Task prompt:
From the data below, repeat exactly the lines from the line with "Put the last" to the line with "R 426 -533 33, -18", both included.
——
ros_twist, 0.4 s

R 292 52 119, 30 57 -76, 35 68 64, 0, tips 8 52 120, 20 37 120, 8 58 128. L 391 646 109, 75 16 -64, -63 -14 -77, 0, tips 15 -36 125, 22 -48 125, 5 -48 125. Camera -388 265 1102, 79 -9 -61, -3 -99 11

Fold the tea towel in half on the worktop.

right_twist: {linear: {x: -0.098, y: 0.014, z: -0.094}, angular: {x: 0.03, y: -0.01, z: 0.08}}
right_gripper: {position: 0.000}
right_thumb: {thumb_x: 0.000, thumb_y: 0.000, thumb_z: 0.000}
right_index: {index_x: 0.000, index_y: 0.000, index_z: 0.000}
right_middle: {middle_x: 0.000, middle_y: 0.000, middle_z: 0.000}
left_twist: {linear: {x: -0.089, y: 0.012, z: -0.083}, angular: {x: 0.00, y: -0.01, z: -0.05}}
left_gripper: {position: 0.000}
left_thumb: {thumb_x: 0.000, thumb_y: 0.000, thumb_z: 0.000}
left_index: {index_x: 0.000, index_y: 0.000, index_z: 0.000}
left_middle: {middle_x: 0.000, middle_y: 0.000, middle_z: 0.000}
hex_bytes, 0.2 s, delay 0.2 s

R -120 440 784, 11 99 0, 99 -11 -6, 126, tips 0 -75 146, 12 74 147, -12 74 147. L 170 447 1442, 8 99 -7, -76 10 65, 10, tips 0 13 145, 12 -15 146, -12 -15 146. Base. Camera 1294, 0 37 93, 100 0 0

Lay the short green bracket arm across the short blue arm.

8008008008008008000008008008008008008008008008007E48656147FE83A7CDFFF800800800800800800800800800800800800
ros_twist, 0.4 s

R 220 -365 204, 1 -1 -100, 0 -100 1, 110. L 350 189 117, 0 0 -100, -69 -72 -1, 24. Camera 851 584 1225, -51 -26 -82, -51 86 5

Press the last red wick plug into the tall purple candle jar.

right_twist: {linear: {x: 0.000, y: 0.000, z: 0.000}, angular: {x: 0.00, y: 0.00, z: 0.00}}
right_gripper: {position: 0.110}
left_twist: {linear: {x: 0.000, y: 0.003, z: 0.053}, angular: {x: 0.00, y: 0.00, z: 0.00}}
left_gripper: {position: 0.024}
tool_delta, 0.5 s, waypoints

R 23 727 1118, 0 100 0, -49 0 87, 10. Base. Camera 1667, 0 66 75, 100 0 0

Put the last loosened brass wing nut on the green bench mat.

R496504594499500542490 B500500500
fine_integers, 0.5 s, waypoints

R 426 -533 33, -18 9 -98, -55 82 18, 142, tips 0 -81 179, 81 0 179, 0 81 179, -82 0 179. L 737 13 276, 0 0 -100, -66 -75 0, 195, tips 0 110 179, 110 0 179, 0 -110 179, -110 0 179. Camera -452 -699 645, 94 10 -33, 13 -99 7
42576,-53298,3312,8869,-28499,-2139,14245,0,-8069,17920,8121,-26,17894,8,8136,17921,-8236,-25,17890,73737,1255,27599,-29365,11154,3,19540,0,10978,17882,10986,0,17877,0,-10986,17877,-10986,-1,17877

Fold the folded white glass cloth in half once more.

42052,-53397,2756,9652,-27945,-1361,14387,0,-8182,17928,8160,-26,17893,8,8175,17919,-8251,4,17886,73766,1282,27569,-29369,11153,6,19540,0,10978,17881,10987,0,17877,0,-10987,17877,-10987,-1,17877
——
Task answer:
Put the last loosened brass wing nut on the green bench mat.

R496504594499500542490 B500500500
fine_integers, 0.5 s, waypoints

R 426 -533 33, -18 9 -98, -55 82 18, 142, tips 0 -81 179, 81 0 179, 0 81 179, -82 0 179. L 737 13 276, 0 0 -100, -66 -75 0, 195, tips 0 110 179, 110 0 179, 0 -110 179, -110 0 179. Camera -452 -699 645, 94 10 -33, 13 -99 7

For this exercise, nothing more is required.